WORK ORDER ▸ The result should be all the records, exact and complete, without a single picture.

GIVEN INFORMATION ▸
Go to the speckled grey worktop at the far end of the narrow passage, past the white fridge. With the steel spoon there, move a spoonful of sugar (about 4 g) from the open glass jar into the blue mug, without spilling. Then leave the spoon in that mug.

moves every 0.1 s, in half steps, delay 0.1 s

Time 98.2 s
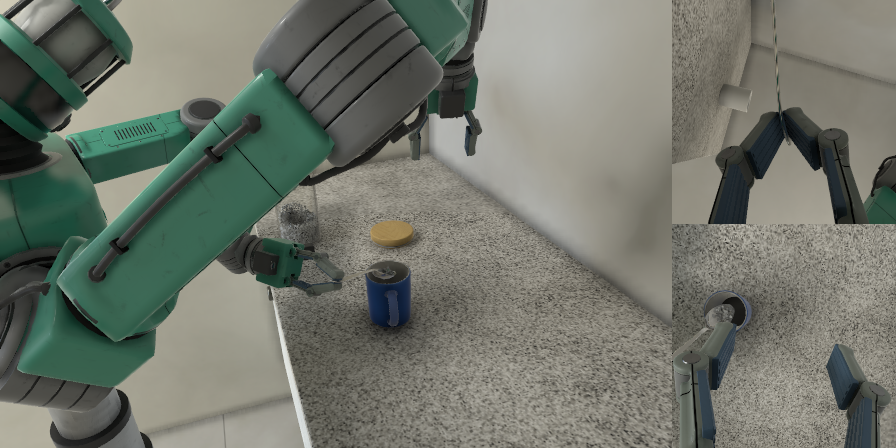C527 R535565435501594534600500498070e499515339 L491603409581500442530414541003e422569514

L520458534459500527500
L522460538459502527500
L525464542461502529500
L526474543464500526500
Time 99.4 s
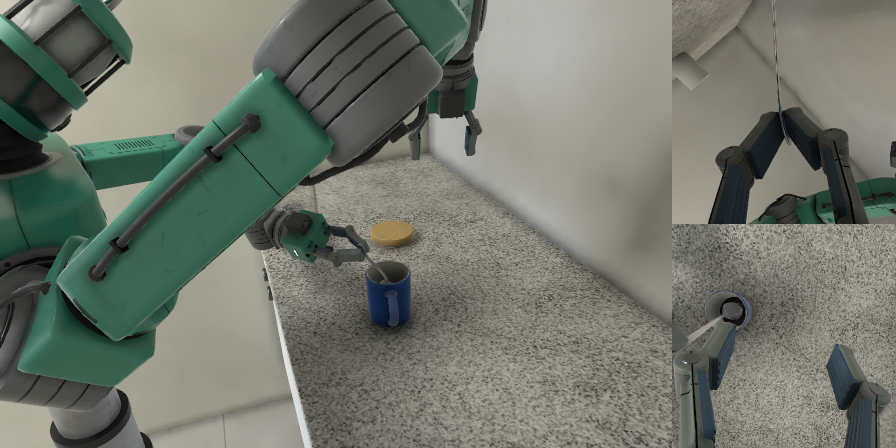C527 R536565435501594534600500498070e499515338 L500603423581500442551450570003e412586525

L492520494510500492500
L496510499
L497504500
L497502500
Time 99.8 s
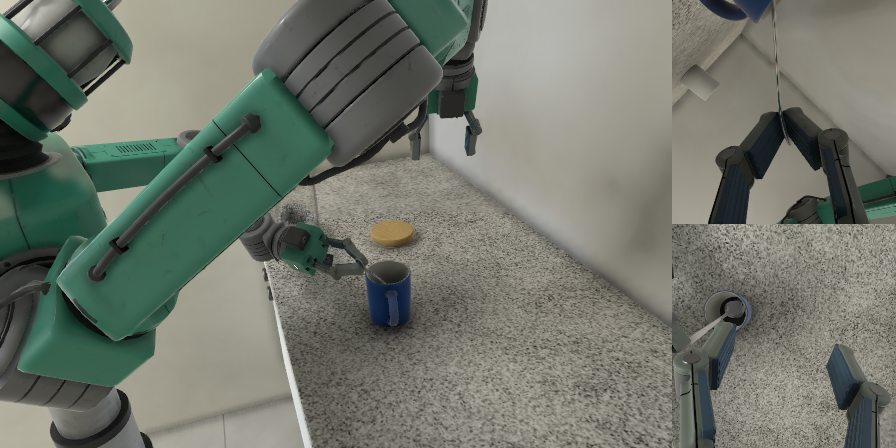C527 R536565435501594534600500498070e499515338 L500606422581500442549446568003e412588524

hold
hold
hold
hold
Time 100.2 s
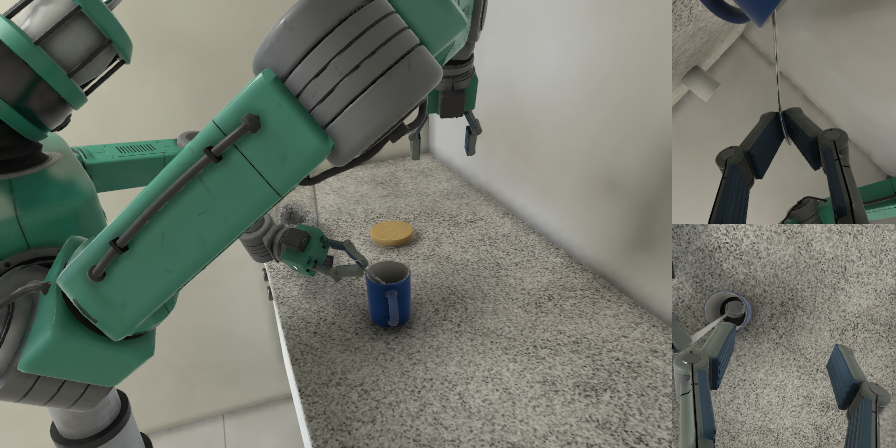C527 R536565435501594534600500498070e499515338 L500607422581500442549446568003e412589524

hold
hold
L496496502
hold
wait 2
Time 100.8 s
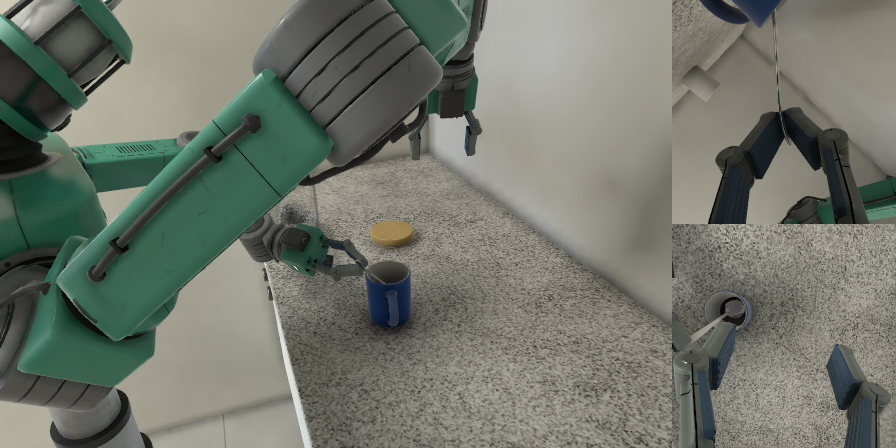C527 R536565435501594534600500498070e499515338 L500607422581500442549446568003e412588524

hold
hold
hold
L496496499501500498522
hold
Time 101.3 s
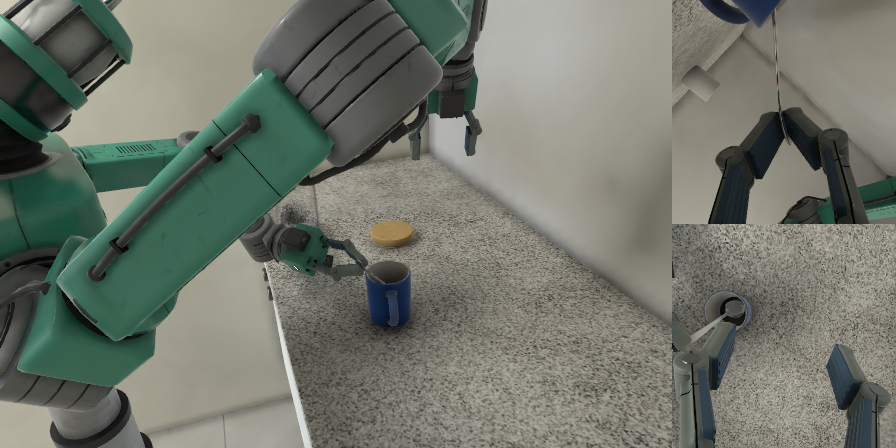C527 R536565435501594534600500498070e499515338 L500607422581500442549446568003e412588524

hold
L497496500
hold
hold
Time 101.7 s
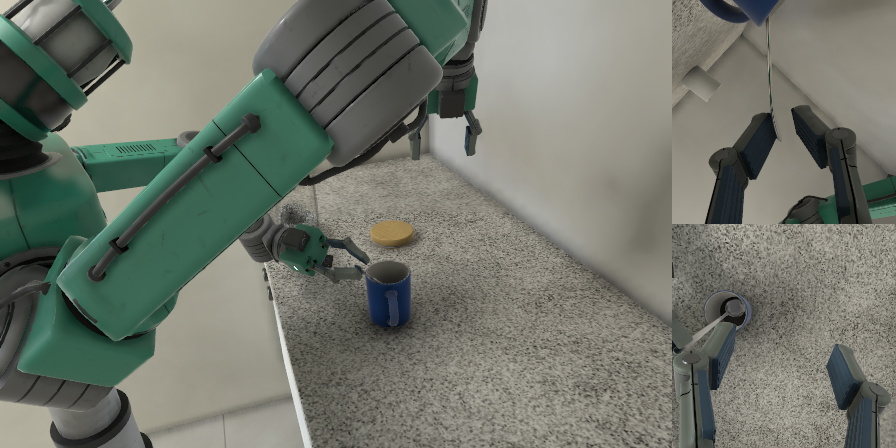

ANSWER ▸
Go to the speckled grey worktop at the far end of the narrow passage, past the white fridge. With the steel spoon there, move a spoonful of sugar (about 4 g) from the open glass jar into the blue mug, without spilling. Then leave the spoon in that mug.

moves every 0.1 s, in half steps, delay 0.1 s

Time 98.2 s
C527 R535565435501594534600500498070e499515339 L491603409581500442530414541003e422569514

L520458534459500527500
L522460538459502527500
L525464542461502529500
L526474543464500526500
Time 99.4 s
C527 R536565435501594534600500498070e499515338 L500603423581500442551450570003e412586525

L492520494510500492500
L496510499
L497504500
L497502500
Time 99.8 s
C527 R536565435501594534600500498070e499515338 L500606422581500442549446568003e412588524

hold
hold
hold
hold
Time 100.2 s
C527 R536565435501594534600500498070e499515338 L500607422581500442549446568003e412589524

hold
hold
L496496502
hold
wait 2
Time 100.8 s
C527 R536565435501594534600500498070e499515338 L500607422581500442549446568003e412588524

hold
hold
hold
L496496499501500498522
hold
Time 101.3 s
C527 R536565435501594534600500498070e499515338 L500607422581500442549446568003e412588524

hold
L497496500
hold
hold
Time 101.7 s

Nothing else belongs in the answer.